DBMS Landscape in 2020 - part 2
Since my last article couple of days back, people have commented on several missing parts. Here are a few questions to answer.
- Where is TimeSeries DB, specially as IoT looms large along with edge computing?
- What database is ideal for video and audio processing?
- Which one is best for real-time streams and data analytics?
- Where does the KV (keyvalue) store play?
- Is there a common platform to host multiple data models?
- When should we look at in-memory database?
- What about Blockchain that has a distributed database at the center for peer-to-peer ledger processing?
As I said before this is a complex area and would take a much longer discussion. But briefly let me mention how Microsoft and Amazon are addressing these areas.
AWS offers multiple database choices - Aurora (Transactional Apps), DynamoDB (Internet-Scale Apps), Redshift (DW for Analytics), ElastiCache (In-Memory for real-time apps), Neptune (Graph Database), DocumentDB (Semi-structured data), Timestream (Time-Series data), Quantum Ledger DB (Blockchain apps), and migration services to lure legacy database users.
Aurora is a relational DBMS, compatible with MySQL & PostgreSQL. It combines the performance/availability of high-end commercial DBMS with the simplicity/cost effectiveness of open source DBMS and claims speeds 5x faster than MySQL & 10x faster than PostgresSQL It also claims one-tenth the cost of commercial RDBMS. It is fully automated for server provisioning, patching, setup, config. and backups (less DBA burden).

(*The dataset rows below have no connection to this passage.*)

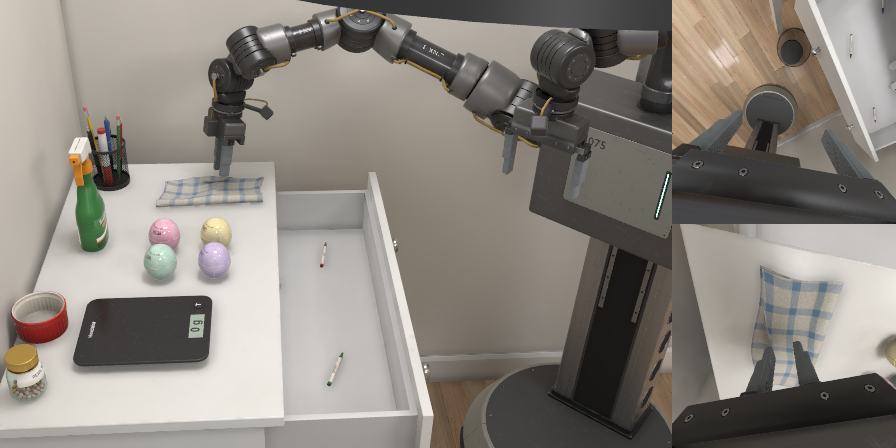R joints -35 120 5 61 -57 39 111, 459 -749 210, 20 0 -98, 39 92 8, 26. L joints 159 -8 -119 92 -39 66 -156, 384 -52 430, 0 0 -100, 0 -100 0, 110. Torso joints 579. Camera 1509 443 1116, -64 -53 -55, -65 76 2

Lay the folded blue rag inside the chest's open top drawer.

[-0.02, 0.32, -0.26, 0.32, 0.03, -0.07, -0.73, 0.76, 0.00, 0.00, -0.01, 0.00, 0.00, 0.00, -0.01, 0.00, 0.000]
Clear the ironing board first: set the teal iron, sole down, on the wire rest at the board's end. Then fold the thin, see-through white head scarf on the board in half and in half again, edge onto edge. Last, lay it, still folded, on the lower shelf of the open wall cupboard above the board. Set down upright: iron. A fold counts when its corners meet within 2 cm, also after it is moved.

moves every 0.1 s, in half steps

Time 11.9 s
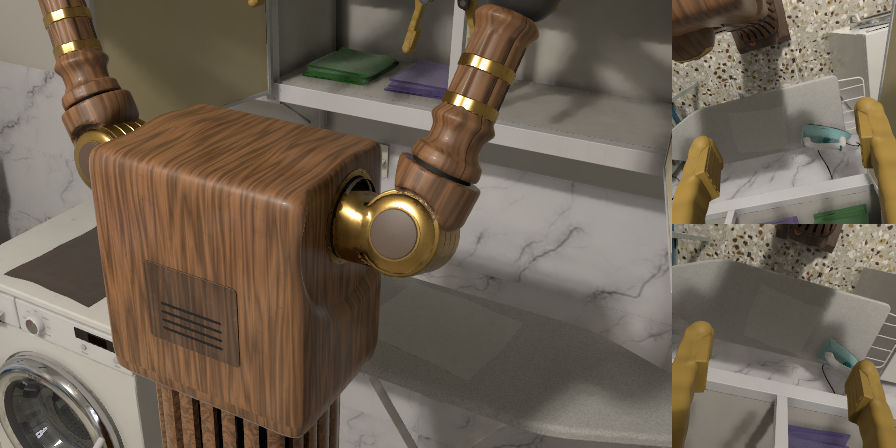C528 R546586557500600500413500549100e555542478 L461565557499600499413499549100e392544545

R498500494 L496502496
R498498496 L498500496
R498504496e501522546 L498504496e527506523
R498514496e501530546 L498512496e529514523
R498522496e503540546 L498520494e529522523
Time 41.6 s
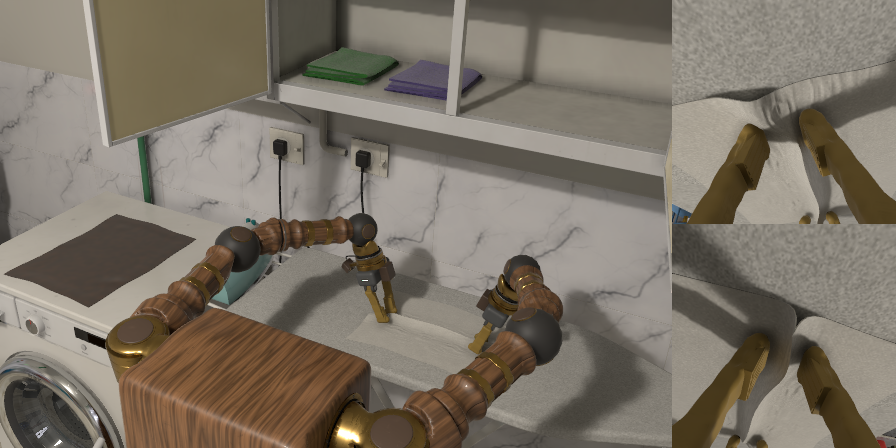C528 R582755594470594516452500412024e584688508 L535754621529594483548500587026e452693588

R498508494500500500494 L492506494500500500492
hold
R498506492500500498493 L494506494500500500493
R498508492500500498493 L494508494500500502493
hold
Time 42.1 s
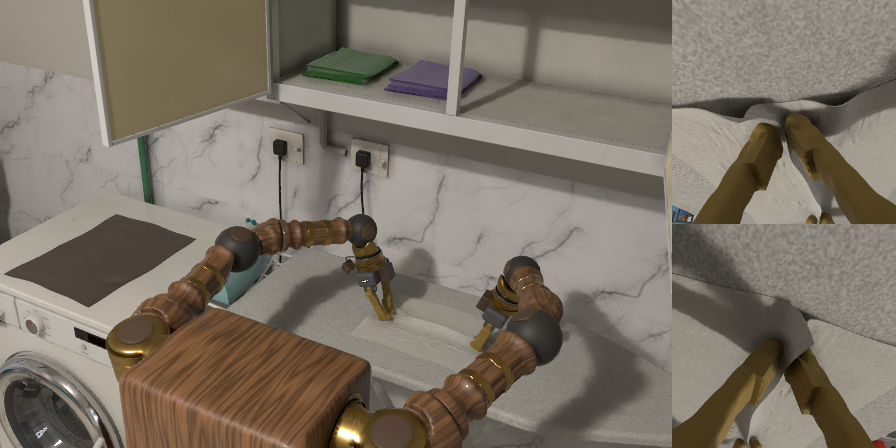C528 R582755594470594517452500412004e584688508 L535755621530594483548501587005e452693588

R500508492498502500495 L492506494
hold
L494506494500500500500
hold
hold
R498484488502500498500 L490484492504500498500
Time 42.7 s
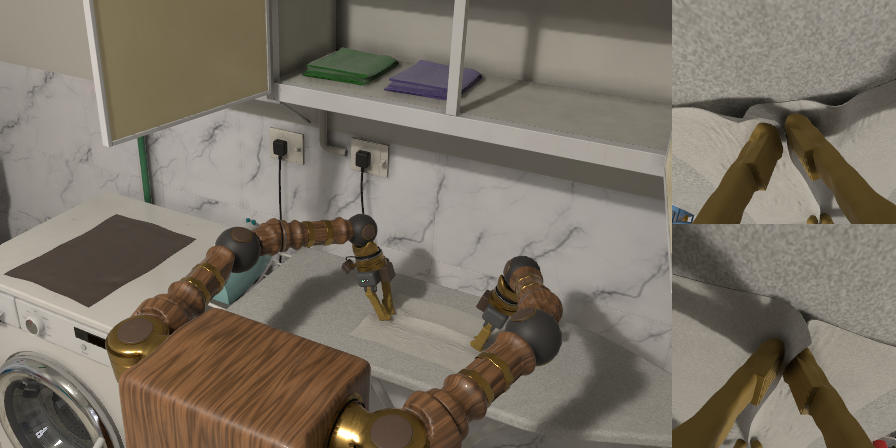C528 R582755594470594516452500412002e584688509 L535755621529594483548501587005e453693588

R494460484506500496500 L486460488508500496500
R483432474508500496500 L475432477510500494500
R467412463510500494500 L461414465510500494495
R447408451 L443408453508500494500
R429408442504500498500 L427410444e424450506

It enables “lift and shift†apps to the cloud. One of its customers is Airbnb which uses DynamoDB for kv store, ElastiCache for in-memory store, and AWS RDS for transaction processing.
Microsoft Azure offers a variety of database options - Azure SQL (mission-critical apps, this is the SQL Server in cloud), Azure DocumentDB (NoSQL database for fast, high availability, elastic scaling and global distribution), Azure SQL Data Warehouse (massively parallel processing, scale-out RDBMS for massive volume of data), Azure Redis Cache (in-memory apps), etc. One serious attempt to create a single platform that consolidates multiple data, API, and consistency models is Microsoft’s Cosmos DB.
Cosmos DB is a distributed database system that offers uniquely configurable options across consistency models, data models, and APIs. Cosmos DB supports multiple database modalities, including key-value, tabular, graph, and a MongoDB-compatible document model. However, to date, Cosmos DB has gathered only moderate mindshare, and Microsoft has revealed no road map that would allow it to bring SQL Server workloads within the Cosmos DB umbrella.
There are small-footprint databases geared for edge computing such as TimeSeriesDB (a layer on top of PostgreSQL). There are many other players like Riak, Redis, CouchDB, Aerospike, VoltDB, MarkLogic, FoundationDB, FlockDB, AllegroGraph, InfiniteGraph, HBase, StreamBase, etc. Oracle and IBM have offerings for NoSQL, time-series, and in-memory.
Welcome to the confusing task of picking the right DBMS. I have used the term "Polyglot" to signify the existence of multiple database systems at every enterprise as the diverse needs grow (transaction, analytics, stream, time-series, video-search, image data, etc.).
Once again, the fundamental question to ask is who can satisfy the functionality, performance and scale demands at affordable cost.